In this workshop, we will go through the entire process highlighted above and we will see how to visualise the computed tES models. We will use ROAST (Realistic Volumetric-Approach-Based Simulator For TES)2 for the simulation, SPM (MATLAB) for the normalisation of the results and MRIcroGL for the visualisation of the results.
The workshop will require the following software:
- Matlab including the Imange Processing ToolBox Add On
- ROAST: An open source tool that runs on Matlab, used to compute electric fields from MRI structural images.
- MRIcroGL: MRIcroGL allows you to view 2D slices and renderings of your brain imaging data. We will use it to find the coordinates for the virtual electrodes
- Git
- VScode (suggested)
Note that most of the commands to build the environments and install the dependencies can be run from the terminal within VS code. If you use a different editor you can run the commands from your preferred terminal directly.

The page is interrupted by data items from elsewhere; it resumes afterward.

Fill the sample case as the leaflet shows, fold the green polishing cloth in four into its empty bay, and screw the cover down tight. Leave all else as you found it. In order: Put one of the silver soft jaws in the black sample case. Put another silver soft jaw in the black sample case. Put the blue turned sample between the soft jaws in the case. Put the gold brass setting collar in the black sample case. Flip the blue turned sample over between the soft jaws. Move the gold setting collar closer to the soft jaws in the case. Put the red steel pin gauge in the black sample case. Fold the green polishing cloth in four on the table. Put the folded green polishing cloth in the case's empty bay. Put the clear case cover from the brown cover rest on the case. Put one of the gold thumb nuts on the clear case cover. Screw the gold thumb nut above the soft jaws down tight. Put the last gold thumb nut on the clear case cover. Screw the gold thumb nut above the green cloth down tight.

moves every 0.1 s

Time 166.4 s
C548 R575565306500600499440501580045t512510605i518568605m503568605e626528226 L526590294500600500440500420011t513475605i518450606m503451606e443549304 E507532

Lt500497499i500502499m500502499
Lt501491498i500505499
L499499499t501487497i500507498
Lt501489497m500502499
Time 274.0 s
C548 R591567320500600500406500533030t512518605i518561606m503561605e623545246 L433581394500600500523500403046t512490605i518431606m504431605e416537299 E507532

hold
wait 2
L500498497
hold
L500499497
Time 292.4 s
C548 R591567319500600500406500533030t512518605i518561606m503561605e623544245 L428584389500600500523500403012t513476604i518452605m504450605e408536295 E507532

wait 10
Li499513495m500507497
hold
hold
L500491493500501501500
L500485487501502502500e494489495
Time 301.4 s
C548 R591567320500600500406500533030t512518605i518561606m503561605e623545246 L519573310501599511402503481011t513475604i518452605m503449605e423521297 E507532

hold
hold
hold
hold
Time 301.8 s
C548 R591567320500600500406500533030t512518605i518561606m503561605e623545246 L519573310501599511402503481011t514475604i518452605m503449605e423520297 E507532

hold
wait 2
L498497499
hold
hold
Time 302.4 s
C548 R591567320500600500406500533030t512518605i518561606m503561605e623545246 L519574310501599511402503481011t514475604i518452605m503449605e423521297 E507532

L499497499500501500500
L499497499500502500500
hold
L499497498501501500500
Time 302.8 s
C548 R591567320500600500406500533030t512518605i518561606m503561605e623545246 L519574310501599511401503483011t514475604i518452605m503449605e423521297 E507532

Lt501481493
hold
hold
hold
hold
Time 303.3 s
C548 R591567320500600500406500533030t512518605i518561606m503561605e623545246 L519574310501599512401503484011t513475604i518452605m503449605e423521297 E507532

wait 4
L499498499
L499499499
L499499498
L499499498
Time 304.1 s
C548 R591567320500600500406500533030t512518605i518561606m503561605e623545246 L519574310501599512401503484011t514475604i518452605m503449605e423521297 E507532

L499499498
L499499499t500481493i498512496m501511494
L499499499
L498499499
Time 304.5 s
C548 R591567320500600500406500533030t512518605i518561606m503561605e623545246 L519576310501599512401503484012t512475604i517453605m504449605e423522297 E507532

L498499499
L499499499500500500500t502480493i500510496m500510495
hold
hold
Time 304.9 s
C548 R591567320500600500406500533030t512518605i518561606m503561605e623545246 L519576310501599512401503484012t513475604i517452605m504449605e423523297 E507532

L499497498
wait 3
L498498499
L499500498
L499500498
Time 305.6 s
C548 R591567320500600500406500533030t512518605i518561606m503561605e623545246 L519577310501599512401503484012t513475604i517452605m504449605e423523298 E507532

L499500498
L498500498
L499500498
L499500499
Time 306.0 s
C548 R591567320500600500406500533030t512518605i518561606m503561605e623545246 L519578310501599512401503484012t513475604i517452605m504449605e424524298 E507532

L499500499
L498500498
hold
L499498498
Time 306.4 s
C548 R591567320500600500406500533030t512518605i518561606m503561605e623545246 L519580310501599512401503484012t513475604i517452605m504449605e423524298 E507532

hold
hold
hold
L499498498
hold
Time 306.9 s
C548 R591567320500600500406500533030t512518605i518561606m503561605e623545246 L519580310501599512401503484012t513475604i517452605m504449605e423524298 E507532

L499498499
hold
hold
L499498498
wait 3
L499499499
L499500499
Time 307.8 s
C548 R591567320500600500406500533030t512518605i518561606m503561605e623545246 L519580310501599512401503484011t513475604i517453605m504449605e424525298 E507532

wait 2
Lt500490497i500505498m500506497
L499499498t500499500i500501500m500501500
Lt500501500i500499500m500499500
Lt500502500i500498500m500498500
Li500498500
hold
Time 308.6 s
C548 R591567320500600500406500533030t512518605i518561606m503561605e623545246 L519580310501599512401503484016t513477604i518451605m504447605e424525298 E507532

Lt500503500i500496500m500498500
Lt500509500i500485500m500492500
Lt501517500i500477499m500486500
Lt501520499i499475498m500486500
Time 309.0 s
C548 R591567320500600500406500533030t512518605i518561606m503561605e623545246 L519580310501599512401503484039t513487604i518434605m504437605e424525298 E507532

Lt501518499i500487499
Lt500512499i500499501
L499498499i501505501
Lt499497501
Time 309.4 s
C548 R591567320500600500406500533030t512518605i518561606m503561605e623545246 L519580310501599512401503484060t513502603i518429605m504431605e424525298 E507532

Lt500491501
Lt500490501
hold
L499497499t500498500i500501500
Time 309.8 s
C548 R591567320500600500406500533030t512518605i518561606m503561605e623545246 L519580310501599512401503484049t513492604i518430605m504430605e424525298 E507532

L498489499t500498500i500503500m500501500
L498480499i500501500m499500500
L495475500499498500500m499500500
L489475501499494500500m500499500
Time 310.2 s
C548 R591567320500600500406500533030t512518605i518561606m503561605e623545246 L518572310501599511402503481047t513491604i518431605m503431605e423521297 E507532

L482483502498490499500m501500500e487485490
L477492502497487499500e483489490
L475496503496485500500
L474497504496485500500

Install git if needed, and clone the current repository:
git clone https://github.com/davide-aloi/neuroscience-workshop-Innsbruck-2025
cd neuroscience-workshop-Innsbruck-2025- Download Roast from its homepage or clone the repository by running:
# Clone ROAST into the roast folder of this repository
mkdir roast
git clone https://github.com/andypotatohy/roast roast- From Matlab, navigate to the current repository folder, and either right-click on the roast folder -> add to path or run the following command in the Matlab console:
addpath('roast') -
Note: For simplicity I have placed the above T1 scan in the
mri_datafolder of the current repository (icbm_avg_152_t1_tal_nlin_symmetric_VI.nii).
Note
You can try all the scripts with your MRI scans if you have them. However example data has been placed in mri_data folder and is also present in roast/example. Moreover, ROAST allows to use T2 scans as well, but for the sake of simplicity we will only use T1 scans. However, if you have T2 scans, you can use them as well to improve the accuracy of the SPM segmentation.
For simplicity, the workflow is divided into sub-sections, each focusing on a specific step of the process:
- Using ROAST: an overview.
- Running the simulation with ROAST: practical examples.
- ROAST output files.
- Normalisation with SPM.
- Visualising ROAST results in MRIcroGL.
- Nasimova, M., & Huang, Y. (2022). Applications of open-source software ROAST in clinical studies: A review. Brain Stimulation, 15(4), 1002–1010. https://doi.org/10.1016/j.brs.2022.07.003.
- Huang Y, Datta A, Bikson M, Parra LC. ROAST: An Open-Source, Fully-Automated, Realistic Volumetric-Approach-Based Simulator For TES. Annu Int Conf IEEE Eng Med Biol Soc. 2018 Jul;2018:3072-3075. doi: 10.1109/EMBC.2018.8513086. PMID: 30441043.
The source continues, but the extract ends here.